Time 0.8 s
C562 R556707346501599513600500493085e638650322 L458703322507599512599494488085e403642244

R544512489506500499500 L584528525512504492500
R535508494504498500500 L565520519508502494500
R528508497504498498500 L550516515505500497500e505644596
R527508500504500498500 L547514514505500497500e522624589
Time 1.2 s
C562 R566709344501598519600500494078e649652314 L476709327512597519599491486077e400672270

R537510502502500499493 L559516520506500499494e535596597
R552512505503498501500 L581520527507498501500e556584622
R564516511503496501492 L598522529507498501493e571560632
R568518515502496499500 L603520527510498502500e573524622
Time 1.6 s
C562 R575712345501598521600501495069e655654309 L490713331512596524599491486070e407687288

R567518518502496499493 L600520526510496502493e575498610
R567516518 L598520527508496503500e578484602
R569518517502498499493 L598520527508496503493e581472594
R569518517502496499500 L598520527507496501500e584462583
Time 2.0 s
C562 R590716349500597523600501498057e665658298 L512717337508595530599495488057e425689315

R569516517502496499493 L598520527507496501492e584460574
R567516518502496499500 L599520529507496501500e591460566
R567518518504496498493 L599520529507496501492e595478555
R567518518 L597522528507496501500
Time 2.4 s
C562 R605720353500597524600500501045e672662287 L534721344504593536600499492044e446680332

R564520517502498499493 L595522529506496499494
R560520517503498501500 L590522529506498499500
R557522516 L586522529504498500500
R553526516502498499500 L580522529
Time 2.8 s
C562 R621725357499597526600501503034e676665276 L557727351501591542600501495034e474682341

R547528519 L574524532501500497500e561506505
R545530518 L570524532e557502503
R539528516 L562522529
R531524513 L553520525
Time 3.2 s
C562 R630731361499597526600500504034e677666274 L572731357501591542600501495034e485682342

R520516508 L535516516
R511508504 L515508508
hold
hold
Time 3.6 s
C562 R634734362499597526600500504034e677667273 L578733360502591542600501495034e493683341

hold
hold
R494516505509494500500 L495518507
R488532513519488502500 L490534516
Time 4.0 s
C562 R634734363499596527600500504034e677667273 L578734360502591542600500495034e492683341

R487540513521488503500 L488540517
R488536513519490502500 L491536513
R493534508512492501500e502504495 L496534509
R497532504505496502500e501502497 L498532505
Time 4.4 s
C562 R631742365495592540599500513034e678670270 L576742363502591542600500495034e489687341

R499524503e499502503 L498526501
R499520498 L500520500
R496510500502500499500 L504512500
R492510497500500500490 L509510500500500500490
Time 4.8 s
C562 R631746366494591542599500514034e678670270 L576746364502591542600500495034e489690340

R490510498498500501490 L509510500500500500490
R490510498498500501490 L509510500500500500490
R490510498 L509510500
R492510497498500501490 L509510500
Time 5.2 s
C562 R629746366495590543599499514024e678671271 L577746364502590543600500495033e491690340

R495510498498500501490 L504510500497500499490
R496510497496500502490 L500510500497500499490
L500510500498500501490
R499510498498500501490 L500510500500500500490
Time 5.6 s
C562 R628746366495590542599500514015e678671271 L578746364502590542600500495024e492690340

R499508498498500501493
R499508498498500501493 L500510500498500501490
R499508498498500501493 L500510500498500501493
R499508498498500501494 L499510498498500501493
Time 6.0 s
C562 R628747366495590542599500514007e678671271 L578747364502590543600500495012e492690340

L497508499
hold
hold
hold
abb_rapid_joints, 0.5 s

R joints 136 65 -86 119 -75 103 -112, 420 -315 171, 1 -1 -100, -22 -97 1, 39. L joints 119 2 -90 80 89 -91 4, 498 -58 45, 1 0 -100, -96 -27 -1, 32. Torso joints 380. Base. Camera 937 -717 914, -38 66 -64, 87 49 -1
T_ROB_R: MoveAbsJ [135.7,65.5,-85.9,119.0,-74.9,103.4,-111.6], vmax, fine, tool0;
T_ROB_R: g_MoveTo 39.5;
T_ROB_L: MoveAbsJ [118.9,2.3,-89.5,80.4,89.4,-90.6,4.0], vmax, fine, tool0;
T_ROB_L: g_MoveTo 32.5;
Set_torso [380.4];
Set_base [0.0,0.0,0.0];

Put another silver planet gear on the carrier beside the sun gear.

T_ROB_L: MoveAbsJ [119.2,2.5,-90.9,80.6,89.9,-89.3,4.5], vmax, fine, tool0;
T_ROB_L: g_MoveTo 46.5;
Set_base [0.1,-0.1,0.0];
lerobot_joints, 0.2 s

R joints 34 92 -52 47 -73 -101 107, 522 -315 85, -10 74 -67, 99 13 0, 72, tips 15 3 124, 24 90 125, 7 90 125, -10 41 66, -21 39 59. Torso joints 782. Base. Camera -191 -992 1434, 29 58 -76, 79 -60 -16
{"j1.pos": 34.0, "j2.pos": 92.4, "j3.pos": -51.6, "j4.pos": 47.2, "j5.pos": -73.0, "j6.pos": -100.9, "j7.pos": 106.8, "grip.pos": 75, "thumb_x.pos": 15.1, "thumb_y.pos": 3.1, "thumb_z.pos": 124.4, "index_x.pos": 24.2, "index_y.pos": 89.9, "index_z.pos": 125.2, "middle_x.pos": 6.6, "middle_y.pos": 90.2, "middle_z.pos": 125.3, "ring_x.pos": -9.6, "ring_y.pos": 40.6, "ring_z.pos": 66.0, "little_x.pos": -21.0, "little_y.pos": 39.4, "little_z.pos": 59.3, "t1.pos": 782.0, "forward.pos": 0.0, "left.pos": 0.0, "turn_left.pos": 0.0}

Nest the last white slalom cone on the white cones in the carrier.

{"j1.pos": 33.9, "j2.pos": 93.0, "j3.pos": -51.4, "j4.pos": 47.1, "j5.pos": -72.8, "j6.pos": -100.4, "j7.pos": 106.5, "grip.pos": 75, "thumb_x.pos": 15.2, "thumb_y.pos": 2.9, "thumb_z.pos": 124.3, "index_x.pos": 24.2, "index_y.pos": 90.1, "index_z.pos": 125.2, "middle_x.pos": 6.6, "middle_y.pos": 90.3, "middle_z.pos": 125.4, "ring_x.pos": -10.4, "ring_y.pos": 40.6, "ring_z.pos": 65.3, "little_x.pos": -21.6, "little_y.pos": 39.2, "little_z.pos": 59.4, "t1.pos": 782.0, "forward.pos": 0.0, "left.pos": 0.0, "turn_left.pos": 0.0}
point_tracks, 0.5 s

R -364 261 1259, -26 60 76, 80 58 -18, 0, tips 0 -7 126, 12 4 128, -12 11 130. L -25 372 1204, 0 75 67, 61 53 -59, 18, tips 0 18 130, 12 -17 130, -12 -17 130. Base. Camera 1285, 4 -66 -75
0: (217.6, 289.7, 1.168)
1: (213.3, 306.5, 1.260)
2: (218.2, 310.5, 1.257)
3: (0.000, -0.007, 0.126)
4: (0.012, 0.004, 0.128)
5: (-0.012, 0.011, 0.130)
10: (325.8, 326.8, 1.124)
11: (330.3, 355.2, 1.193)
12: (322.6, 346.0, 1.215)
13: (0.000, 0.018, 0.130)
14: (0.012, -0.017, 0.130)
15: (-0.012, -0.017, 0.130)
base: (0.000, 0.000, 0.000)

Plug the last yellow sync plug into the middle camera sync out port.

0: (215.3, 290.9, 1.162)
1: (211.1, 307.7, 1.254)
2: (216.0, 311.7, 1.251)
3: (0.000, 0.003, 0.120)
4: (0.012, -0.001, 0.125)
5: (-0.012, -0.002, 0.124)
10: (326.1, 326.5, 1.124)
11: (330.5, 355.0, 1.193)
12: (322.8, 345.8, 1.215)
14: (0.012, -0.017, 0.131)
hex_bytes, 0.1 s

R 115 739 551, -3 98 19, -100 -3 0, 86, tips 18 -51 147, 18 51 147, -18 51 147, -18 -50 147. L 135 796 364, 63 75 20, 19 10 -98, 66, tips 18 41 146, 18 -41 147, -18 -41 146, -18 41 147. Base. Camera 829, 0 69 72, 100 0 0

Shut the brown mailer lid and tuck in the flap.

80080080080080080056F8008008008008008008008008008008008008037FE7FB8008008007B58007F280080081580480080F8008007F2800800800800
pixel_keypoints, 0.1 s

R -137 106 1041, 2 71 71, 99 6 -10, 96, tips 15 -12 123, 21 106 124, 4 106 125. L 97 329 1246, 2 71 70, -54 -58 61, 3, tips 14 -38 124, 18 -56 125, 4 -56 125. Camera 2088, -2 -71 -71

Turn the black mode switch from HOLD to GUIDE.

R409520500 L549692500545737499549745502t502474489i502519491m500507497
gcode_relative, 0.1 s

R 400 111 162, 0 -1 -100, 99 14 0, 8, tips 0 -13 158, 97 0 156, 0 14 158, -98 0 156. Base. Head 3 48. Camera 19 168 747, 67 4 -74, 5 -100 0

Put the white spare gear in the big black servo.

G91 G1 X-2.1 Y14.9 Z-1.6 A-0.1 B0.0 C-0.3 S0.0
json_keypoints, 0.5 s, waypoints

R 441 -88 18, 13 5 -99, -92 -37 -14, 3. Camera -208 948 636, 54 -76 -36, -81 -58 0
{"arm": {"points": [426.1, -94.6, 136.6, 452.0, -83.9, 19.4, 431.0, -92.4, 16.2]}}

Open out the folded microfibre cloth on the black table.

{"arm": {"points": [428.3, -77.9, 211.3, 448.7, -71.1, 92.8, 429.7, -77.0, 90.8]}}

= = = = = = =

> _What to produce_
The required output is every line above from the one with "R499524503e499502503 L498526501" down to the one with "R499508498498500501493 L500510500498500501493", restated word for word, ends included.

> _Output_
R499524503e499502503 L498526501
R499520498 L500520500
R496510500502500499500 L504512500
R492510497500500500490 L509510500500500500490
Time 4.8 s
C562 R631746366494591542599500514034e678670270 L576746364502591542600500495034e489690340

R490510498498500501490 L509510500500500500490
R490510498498500501490 L509510500500500500490
R490510498 L509510500
R492510497498500501490 L509510500
Time 5.2 s
C562 R629746366495590543599499514024e678671271 L577746364502590543600500495033e491690340

R495510498498500501490 L504510500497500499490
R496510497496500502490 L500510500497500499490
L500510500498500501490
R499510498498500501490 L500510500500500500490
Time 5.6 s
C562 R628746366495590542599500514015e678671271 L578746364502590542600500495024e492690340

R499508498498500501493
R499508498498500501493 L500510500498500501490
R499508498498500501493 L500510500498500501493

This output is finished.